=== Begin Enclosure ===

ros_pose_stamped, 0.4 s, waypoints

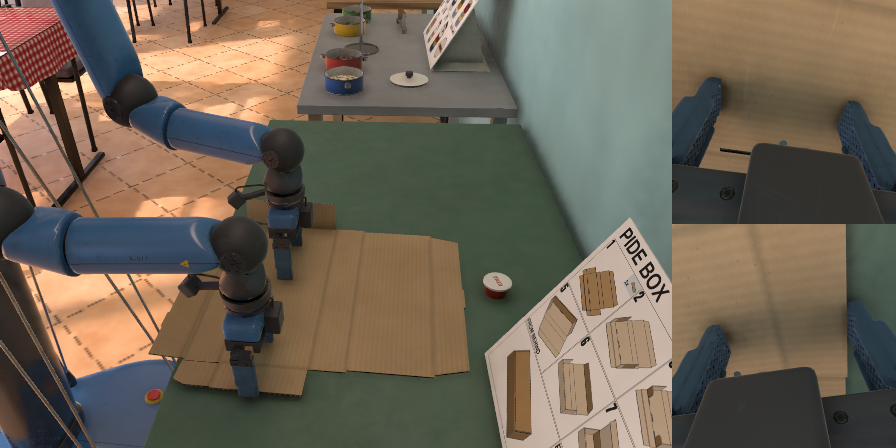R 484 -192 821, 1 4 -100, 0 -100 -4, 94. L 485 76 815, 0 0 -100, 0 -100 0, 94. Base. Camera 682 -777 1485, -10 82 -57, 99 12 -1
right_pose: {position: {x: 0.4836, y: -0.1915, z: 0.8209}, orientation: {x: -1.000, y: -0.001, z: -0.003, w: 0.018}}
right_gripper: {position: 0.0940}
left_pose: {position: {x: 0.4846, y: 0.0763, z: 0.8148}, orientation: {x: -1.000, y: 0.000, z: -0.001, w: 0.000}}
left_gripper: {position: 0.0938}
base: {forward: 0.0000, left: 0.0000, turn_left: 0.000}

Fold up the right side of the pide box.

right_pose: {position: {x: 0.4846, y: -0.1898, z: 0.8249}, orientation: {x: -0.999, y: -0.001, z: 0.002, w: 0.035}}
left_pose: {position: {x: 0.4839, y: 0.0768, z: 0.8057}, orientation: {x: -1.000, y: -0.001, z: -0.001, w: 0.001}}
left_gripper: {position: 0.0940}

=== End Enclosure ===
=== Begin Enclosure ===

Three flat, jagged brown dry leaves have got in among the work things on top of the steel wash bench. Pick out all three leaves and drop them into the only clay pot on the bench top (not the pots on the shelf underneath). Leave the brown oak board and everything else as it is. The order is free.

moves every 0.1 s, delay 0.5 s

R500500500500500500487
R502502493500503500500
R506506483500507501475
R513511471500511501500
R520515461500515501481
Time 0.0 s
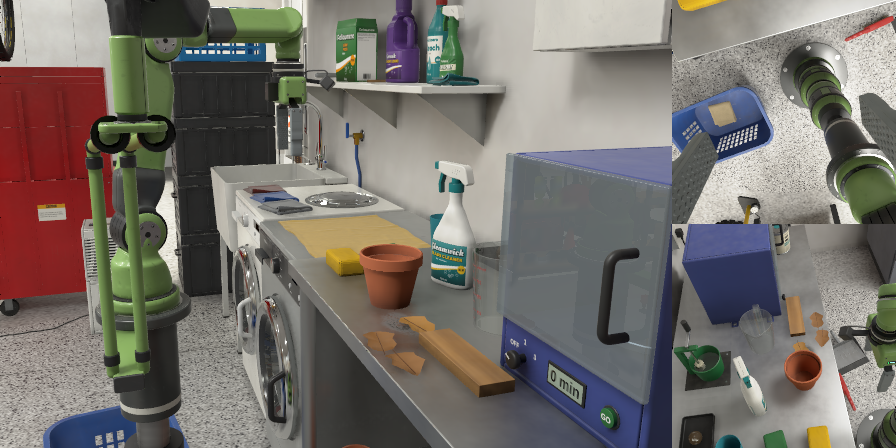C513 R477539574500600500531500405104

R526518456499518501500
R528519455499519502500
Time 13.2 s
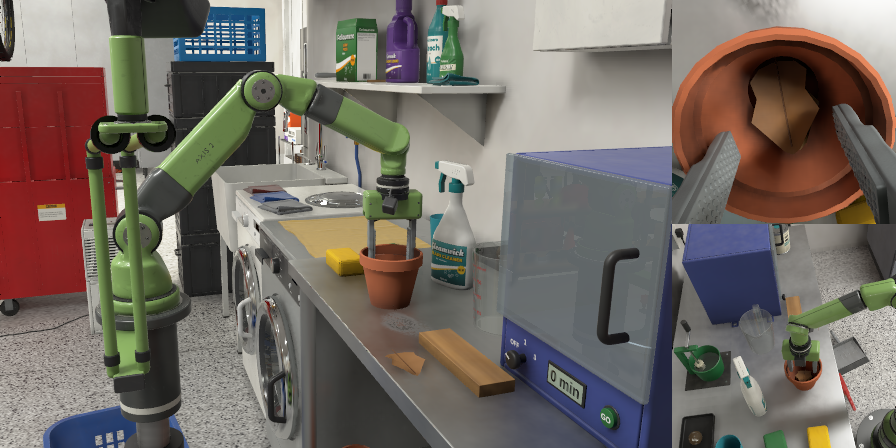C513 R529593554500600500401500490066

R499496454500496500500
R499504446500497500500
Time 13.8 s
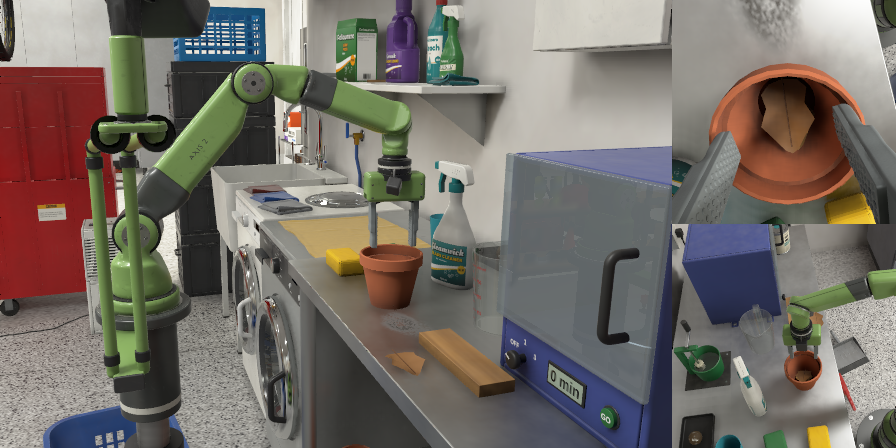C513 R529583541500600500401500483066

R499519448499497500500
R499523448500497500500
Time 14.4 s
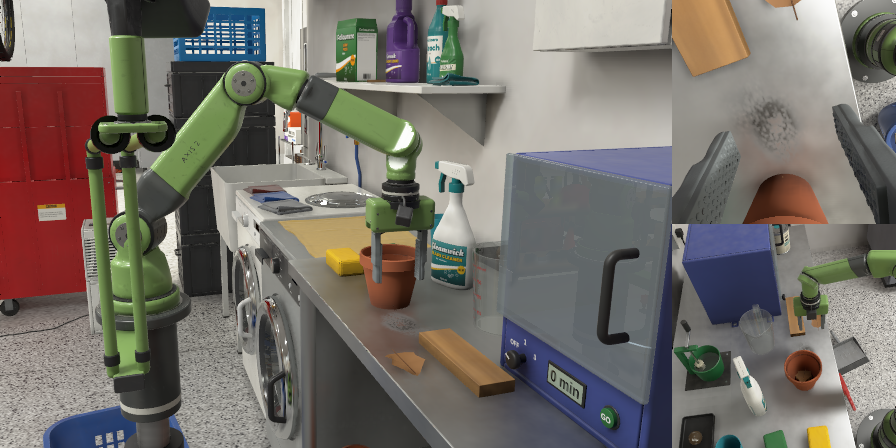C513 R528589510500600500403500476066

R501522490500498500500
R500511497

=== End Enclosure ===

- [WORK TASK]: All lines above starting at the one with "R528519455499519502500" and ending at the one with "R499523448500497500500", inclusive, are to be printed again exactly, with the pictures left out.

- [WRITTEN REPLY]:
R528519455499519502500
Time 13.2 s
C513 R529593554500600500401500490066

R499496454500496500500
R499504446500497500500
Time 13.8 s
C513 R529583541500600500401500483066

R499519448499497500500
R499523448500497500500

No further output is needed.